Bir çiçeğin sunduğu güzellik ve görkem! Naifler bunu hafife alır ve o narin yaprakların renklerinin derinliğini algılayabilecek kadar hassas değillerdir.
Çiçek, kısa bir süreliğine açar ve ardından taç yaprakları herhangi bir hayranlık ya da sevgi dokunuşu görmeden toza dönüşüverir. Bilir misiniz, sevgisizlikten ağlarlar. Bu yüzden çekingendirler ve sessiz, yalnız gecelerde fark ettirmeden çiçeklerini dökerler.
Bir çiçek, sadece bir kez açan ve sonsuza kadar kaybolan canlı bir güzelliktir. Beyhude yere fısıldar - çünkü zalim insanın sağır kulaklarının bu acıyı duymaya gücü yoktur. Toprak, onun güzelliğini özümseyip kendi gri çirkin rengine karıştırmadan önce; çiçek taç yapraklarını Sevgilisine sunmak için bekler.
Anneliği bilen ama kayıtsız şartsız veren bu kutsal çiçekle iletişim kurmak için bu kadar yoğun bir hassasiyet duygusu kimde vardır?

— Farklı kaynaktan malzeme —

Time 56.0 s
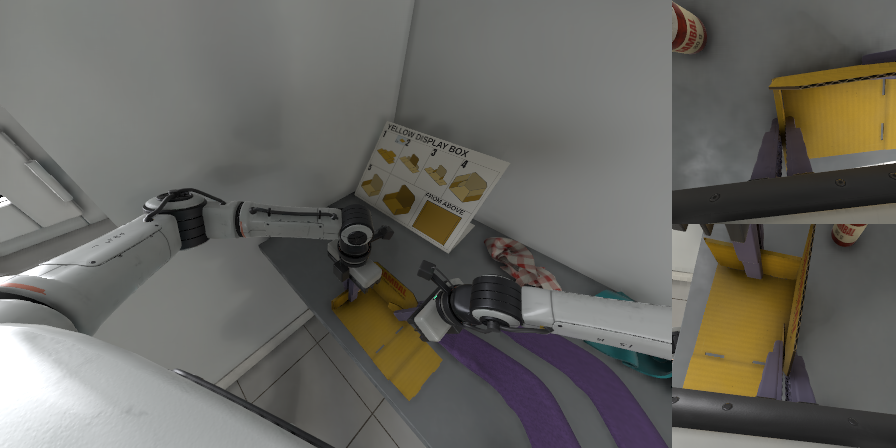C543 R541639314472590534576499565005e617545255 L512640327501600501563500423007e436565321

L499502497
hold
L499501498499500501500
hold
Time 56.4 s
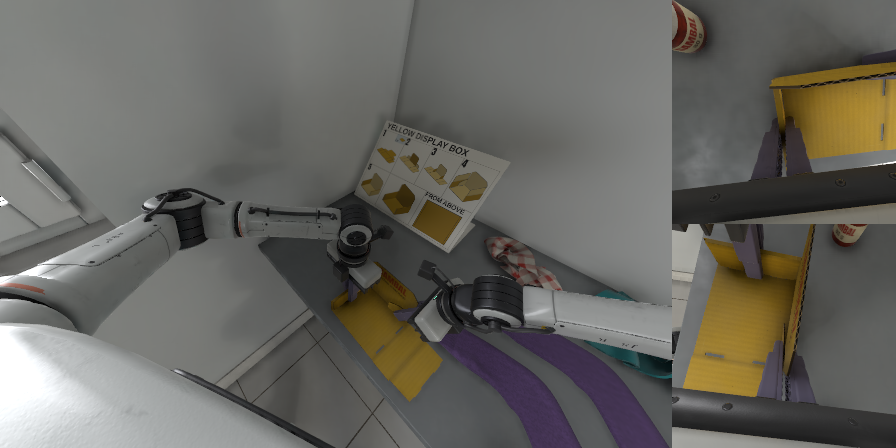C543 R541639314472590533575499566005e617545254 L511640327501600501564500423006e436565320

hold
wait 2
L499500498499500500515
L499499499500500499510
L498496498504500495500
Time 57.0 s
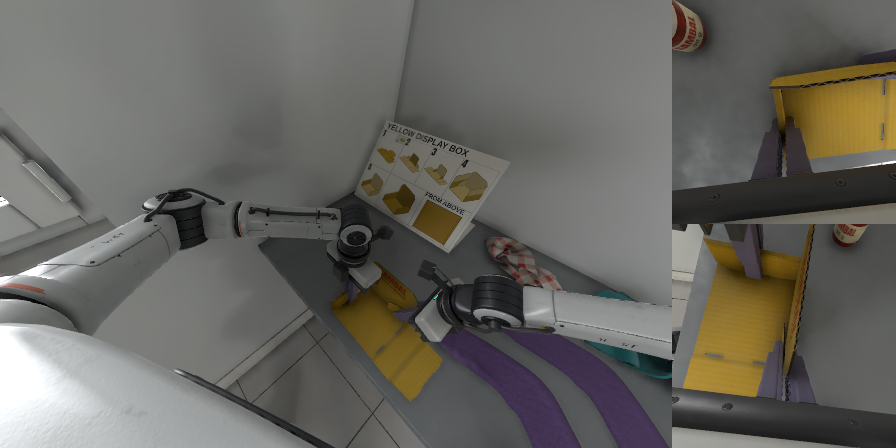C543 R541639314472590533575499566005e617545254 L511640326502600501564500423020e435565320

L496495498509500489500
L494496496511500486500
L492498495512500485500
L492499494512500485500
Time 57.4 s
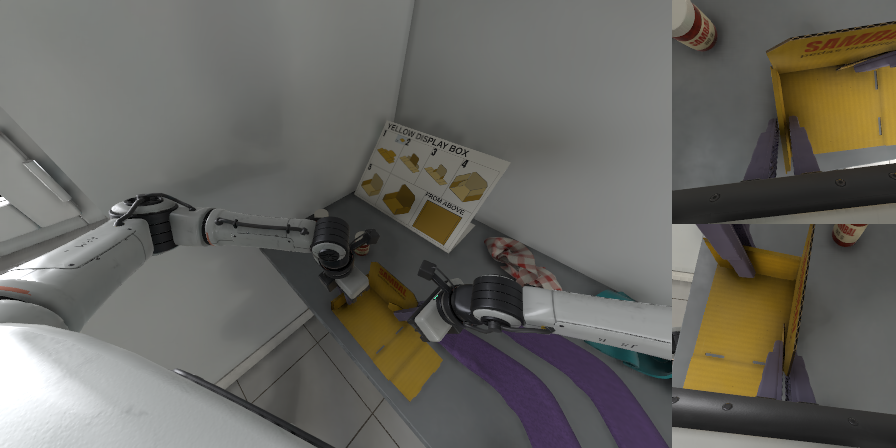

Bir gün rahip, sunağında kullanmak üzere bir çiçeğin sapını kopardı. Çiçeği taşırken tökezledi ve çiçek “Ey rahip, yaralandın mı?” diye sordu. Çiçeğin fısıldayan sesini duyan rahip ağlamaya başladı. Sanki kendi yavrusunun boynunu bükerek onu sunağın üzerindeki dilsiz, cansız heykele sunacakmış gibi hissetti. Ne zaman biri sunağa gitse heykel ne konuşur ne de hareket ederdi. Annesinden koparılıp atıl, dilsiz bir tanrıya sunulan doğanın narin bebeği için bu tapınmanın ne yararı var ki? Çiçeğin ağlayan sesinden etkilenen rahip tapınmayı bıraktı ve o günden itibaren formsuz ve sınırsız sonsuzluğu düşünerek tek başına yaşadı.
İnsanoğlunun ne saflığı ne samimiyeti ne de geçerliliği olan garip ve uğursuz ibadet etme yöntemleri vardır.